Die Symbolik folgt ihren eigenen psychologischen Regeln - erzeugt böse Vorahnungen, triggert Erinnerungen an visualisierte Grausamkeit (Martyrien, Kreuzigung) - vor allem wirksam in einer Zeit, in der Krankheit und Tod sehr präsent waren und öffentliche Hinrichtungen stattfanden - und evoziert Hoffnung auf Fürbitte und Sehnsucht nach Glückseligkeit (vgl. Blog B 12: "Symbole, Spiegel des Menschen"). Symbole fassen komplexe Zusammenhänge in Form eines Kürzels zusammen und finden sich in liturgischen Handlungen in besonderer Verdichtung. Der Grund dafür ist naheliegend, denn wo das sinnlich Wahrnehmbare fehlt, weil wir es mit dem Spirituellen zu tun haben, sind nur noch Gleichnisse - darunter auch die bedeutungsgeladenen Symbole mit ihren Analogiebezügen - in der Lage, die Vorstellungswelt zu beschreiben. Symbole tragen zu einer Vernetzung des Denkens und Fühlens bei. Wie in Präsentation VIII "Einführung in die christliche Zahlensymbolik" vorgestellt, wurde jede Zahl von 1-15  teilweise sogar mehrfach symbolisch belegt - allerdings stets auf Kosten der Rationalität, denn Zahlen sind abstrakt und werden hier konkreten Sachverhalten, Erscheinungsformen oder Vorstellungen zugeordnet. Im Grunde fand auf diese Weise nichts anderes statt als eine Instrumentalisierung der Mathematik. Zahlen liefern Pseudobeweise, wie es Kardinal Nikolaus von Kues (*1401-†1464) sehr viel später festhalten sollte: "Können wir uns dem Göttlichen auf keinem anderen Wege als durch Symbole nähern, so werden wir uns am passendsten der mathematischen Symbole bedienen, denn diese besitzen unzerstörbare Gewissheit" - ein in sich unlogischer Satz, da er die Möglichkeit einer fehlerhaften Rechnung ausschliesst und sich nur auf die suggestive Verbindung von Zahl und Präzision stützt. Es ist kaum vorstellbar, dass dem gelehrten Kardinal das entgangen sein kann - und wenn nicht, so offenbart er damit sein strategisches Kalkül. Dessen ungeachtet verneigt er sich mit dieser Formulierung vor einer Disziplin, die ihre Wahrheitserkenntnis auch beweisen kann und beneidet das Erlangen von Gewissheit, deren Unzerstörbarkeit er betont, was er vom Glauben nicht behaupten kann - sonst wäre es kein Glaube. Mit der gewaltsamen Unterdrückung des freien, logischen und kritischen Denkens setzte ein, was man im Nachhinein als Verfinsterung des Mittelalters bezeichnen sollte. Hierzu Näheres in Blog B 18:  "Das christlich-mittelalterliche Weltbild und seine methodischen Mängel".  

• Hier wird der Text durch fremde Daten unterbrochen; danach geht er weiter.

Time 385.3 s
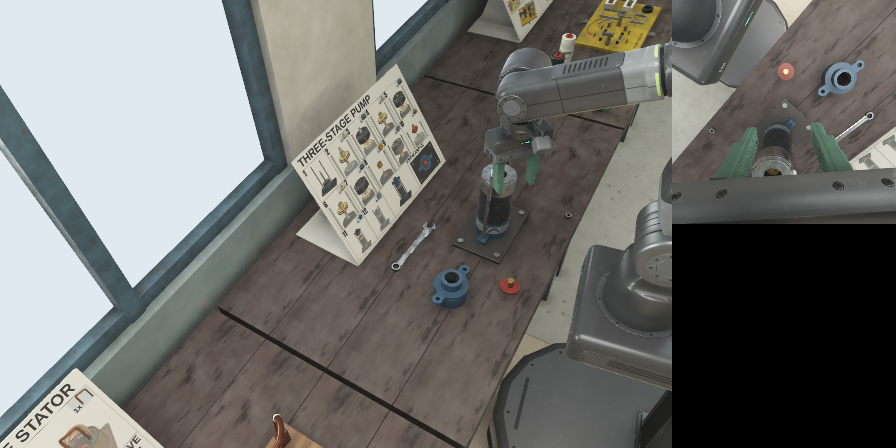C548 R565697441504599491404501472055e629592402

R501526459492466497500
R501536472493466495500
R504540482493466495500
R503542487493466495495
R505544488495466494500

Ab dem 5. Jahrhundert hören wir von einer Schutzpatronin der Musik, der Hl. Caecilie, deren Martyrium um das Jahr 230 eine starke Verehrung nach sich zog.

Stefano Maderno, Santa Caecilia, Trastevere, Rom

Ihre Gebeine liegen in Santa Caecilia in Trastevere in Rom, ein kleinerer Teil in der Kathedrale Sainte Caecile in Albi, dem grössten Backsteinbau der Welt im Département Tarn in Frankreich. Kardinal Jean Jouffroy hatte eigens einen Teil ihrer Reliquien dorthin überführen lassen und machte Albi dadurch zu einem bekannten Wallfahrtsort. Er selbst wurde auf seinen Wunsch 1473 unter dem Reliquienschrein bestattet. 

Sainte Cécile, Albi, Frankreich

Von der um 1600 von Stefano Maderno geschaffenen Marmorskulptur wurde in Albi eine hinreichend ähnliche Kopie angefertigt. Darüber hinaus gelangten kleinformatige Abgüsse als Devotionalien an die Pilger.

Santa Caecilia, Kleinbronze als Devotionalie

Es gibt zu denken, wenn die Heilige Caecilia heute in einschlägigen Lexika als Schutzpatronin der Kirchenmusik ausgewiesen wird - d.h., dass ihr nur noch die Zuständigkeit für einen Teilbereich zugestanden wird – nicht aber die Hoheit über die Musik schlechthin.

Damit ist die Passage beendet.